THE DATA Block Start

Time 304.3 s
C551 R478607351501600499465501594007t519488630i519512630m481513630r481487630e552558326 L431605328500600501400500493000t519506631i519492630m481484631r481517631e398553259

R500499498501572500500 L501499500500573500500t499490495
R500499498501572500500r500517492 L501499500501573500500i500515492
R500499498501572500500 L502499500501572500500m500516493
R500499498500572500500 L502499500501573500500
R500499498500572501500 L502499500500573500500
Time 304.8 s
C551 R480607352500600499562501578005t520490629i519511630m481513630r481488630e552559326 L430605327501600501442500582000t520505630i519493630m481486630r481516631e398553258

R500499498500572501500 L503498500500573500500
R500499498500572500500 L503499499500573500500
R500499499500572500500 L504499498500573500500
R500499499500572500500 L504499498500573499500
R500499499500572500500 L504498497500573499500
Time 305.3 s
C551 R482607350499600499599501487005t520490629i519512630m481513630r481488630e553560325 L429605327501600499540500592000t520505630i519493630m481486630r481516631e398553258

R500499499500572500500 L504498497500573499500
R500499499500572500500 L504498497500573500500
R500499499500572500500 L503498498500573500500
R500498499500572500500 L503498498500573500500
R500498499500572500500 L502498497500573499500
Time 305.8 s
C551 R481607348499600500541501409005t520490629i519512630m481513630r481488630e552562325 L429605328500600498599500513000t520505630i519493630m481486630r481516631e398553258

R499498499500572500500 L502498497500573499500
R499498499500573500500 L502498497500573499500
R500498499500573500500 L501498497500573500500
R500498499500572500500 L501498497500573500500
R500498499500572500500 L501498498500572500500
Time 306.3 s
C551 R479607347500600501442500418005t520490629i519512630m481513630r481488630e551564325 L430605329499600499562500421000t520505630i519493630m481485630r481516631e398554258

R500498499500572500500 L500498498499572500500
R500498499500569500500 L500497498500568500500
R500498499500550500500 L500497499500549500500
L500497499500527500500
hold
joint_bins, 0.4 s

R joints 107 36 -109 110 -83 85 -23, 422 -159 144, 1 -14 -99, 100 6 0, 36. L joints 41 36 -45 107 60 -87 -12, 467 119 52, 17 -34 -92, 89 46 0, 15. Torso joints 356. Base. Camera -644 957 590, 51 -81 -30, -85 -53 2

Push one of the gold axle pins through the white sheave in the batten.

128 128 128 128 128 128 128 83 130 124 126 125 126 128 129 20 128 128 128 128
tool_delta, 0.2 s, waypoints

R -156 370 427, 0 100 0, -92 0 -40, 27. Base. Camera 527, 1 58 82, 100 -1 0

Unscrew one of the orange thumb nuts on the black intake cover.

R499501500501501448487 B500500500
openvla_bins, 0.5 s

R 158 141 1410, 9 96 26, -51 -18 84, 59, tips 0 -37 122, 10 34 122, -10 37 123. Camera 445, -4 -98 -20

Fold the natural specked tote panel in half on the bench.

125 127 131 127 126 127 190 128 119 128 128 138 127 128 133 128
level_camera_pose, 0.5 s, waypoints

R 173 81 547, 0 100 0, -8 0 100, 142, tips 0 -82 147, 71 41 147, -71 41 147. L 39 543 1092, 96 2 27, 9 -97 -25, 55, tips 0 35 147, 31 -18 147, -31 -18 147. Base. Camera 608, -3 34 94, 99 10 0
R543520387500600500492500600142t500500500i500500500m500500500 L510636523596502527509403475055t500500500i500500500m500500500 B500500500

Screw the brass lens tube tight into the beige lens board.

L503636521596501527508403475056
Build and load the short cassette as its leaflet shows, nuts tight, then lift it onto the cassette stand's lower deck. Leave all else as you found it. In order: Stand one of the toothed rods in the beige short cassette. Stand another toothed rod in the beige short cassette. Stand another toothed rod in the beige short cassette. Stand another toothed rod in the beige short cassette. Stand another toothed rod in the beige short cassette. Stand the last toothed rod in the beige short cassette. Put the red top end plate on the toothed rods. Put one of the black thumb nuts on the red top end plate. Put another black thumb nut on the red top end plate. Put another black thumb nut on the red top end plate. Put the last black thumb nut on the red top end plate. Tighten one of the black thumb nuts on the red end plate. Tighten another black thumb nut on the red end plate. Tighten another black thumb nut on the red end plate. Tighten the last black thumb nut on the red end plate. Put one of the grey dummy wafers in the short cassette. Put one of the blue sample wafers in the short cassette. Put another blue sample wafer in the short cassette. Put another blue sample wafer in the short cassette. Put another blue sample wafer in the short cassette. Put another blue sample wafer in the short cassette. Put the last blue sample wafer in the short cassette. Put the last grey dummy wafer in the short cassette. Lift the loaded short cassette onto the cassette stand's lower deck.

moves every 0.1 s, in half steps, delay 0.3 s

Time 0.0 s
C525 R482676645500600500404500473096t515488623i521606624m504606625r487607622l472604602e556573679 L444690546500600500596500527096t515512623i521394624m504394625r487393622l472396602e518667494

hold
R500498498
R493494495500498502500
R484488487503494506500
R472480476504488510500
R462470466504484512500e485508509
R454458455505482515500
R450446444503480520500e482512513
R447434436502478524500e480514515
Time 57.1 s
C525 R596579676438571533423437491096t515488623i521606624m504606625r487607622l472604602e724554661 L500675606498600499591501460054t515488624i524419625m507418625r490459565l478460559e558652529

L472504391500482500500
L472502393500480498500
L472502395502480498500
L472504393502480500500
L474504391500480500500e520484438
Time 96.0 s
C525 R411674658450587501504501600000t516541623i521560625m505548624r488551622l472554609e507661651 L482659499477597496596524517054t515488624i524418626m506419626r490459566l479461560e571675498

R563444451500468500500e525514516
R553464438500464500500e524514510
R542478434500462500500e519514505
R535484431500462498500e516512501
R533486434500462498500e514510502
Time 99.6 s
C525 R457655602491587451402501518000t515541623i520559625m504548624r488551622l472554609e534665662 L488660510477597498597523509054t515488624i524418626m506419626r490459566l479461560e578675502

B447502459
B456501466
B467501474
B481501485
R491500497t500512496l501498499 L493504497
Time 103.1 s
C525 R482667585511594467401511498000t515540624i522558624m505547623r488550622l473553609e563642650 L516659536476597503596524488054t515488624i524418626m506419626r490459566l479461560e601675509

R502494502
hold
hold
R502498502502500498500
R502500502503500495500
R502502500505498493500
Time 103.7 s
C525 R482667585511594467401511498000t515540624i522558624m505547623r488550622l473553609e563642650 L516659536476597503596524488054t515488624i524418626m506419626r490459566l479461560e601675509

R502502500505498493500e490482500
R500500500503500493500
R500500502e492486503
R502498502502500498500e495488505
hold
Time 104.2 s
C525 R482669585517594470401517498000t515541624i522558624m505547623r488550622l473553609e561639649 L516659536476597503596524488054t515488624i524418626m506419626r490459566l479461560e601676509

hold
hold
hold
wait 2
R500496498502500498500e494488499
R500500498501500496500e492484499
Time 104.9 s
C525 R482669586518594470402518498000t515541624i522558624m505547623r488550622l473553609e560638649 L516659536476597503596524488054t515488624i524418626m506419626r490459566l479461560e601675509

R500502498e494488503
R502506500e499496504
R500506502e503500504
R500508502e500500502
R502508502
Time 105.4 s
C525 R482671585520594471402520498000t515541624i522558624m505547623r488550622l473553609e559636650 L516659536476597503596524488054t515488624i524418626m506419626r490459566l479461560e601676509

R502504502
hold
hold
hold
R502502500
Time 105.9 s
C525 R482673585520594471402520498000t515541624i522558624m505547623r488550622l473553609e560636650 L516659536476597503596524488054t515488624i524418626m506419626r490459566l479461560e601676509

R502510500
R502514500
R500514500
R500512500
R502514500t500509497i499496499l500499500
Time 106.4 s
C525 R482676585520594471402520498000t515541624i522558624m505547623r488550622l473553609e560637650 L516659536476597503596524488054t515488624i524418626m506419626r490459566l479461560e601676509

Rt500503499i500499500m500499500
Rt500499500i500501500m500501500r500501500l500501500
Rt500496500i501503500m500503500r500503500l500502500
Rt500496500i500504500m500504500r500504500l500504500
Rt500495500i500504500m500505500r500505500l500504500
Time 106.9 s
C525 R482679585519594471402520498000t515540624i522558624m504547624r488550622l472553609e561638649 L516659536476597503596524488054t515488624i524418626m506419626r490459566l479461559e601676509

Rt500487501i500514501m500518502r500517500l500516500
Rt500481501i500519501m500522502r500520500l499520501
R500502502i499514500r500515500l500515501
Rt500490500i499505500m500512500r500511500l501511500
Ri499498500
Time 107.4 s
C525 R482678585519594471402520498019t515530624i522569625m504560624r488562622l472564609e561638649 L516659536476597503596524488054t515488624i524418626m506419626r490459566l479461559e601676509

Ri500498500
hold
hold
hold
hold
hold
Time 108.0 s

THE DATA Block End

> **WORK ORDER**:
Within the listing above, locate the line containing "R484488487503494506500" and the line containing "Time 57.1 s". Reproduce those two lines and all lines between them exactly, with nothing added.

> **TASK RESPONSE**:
R484488487503494506500
R472480476504488510500
R462470466504484512500e485508509
R454458455505482515500
R450446444503480520500e482512513
R447434436502478524500e480514515
Time 57.1 s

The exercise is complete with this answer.